Task Force Recommends Screening All Adults for Obesity

And, limited health benefit seen for behavioral counseling intervention for general population

MONDAY, June 25 (HealthDay News) -- Clinicians should screen all adults for obesity; and, there is a small health benefit for initiating behavioral counseling interventions in a primary care setting for adults without cardiovascular disease (CVD) or its risk factors, according to two recommendation statements published online June 26 in the Annals of Internal Medicine.

Virginia A. Moyer, M.D., M.P.H., from Baylor College of Medicine in Houston, and colleagues on behalf of the U.S. Preventive Services Task Force (USPSTF), reviewed new evidence on the benefits and harms of screening and updated the 2003 recommendation statement on screening for obesity and overweight in adults. The USPSTF recommends that clinicians screen all adults for obesity. A grade B recommendation was given for clinicians to refer patients with a body mass index of 30 kg/m² or more to intensive, multicomponent behavioral interventions.
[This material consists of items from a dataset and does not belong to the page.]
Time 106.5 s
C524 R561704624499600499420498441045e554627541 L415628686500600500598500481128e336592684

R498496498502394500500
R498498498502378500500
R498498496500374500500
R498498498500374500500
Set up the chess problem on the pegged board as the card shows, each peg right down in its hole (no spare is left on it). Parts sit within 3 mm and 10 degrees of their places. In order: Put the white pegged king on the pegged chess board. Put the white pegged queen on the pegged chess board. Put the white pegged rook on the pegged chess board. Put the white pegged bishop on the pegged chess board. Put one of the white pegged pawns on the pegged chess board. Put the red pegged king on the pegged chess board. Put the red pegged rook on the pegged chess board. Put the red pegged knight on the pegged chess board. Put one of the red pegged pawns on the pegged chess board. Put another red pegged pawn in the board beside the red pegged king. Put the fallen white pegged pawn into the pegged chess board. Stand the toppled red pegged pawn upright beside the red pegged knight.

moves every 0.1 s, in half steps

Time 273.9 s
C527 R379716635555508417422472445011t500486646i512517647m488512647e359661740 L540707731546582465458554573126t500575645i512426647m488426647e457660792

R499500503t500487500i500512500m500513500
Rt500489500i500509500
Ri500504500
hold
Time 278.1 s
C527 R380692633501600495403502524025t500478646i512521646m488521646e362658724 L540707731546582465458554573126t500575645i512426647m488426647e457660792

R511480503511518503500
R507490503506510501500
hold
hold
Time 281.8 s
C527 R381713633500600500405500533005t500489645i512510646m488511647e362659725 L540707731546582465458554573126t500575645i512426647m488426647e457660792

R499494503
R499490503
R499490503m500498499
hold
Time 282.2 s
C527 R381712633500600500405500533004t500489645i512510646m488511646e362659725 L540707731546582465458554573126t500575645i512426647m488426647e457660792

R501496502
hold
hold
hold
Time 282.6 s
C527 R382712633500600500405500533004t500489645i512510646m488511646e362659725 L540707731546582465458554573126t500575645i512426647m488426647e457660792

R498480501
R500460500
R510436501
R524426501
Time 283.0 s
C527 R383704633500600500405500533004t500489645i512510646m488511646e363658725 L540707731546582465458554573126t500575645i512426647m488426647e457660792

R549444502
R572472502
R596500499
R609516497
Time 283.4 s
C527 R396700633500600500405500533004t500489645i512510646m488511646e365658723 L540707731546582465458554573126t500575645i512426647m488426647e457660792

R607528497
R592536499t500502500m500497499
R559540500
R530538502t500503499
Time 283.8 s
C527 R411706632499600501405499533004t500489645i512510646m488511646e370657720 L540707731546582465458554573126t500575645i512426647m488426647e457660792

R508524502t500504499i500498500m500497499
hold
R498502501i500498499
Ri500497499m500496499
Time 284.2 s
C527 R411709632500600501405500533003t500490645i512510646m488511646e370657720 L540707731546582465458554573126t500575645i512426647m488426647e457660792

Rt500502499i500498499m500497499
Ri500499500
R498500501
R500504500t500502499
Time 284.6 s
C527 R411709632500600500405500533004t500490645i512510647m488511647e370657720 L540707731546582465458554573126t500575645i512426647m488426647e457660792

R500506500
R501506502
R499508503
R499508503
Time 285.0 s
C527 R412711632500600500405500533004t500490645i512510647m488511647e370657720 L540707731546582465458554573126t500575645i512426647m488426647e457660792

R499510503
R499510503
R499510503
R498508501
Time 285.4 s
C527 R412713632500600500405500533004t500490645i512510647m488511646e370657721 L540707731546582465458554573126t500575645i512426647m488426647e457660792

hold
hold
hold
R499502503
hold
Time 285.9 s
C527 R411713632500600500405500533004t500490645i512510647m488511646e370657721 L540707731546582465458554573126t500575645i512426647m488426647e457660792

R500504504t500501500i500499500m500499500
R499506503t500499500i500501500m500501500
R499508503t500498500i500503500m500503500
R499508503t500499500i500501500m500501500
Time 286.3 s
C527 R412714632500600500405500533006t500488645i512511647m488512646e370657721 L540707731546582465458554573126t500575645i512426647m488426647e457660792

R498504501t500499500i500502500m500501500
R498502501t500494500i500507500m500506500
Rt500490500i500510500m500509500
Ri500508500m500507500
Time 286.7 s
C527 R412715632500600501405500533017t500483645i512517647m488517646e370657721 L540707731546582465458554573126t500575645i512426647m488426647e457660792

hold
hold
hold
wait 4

Moyer and colleagues also updated the 2002 and 2003 USPSTF recommendation statements on behavioral counseling to promote a healthful diet and physical activity. Evidence was reviewed on whether counseling interventions modified self-reported behaviors, intermediate physiologic outcomes, and cardiovascular morbidity and mortality for the general U.S. adult population without a known diagnosis of hypertension, diabetes, hyperlipidemia, or CVD. Existing evidence indicated that there was a limited health benefit of behavioral counseling in the primary care setting. Rather than include counseling for all adults, clinicians may prefer to selectively counsel patients.

"The USPSTF concludes with moderate certainty that medium- or high-intensity behavioral counseling interventions in the primary care setting to promote a healthful diet and physical activity have a small net benefit in adult patients without CVD, hypertension, hyperlipidemia, or diabetes," Moyer and colleagues write in the second study.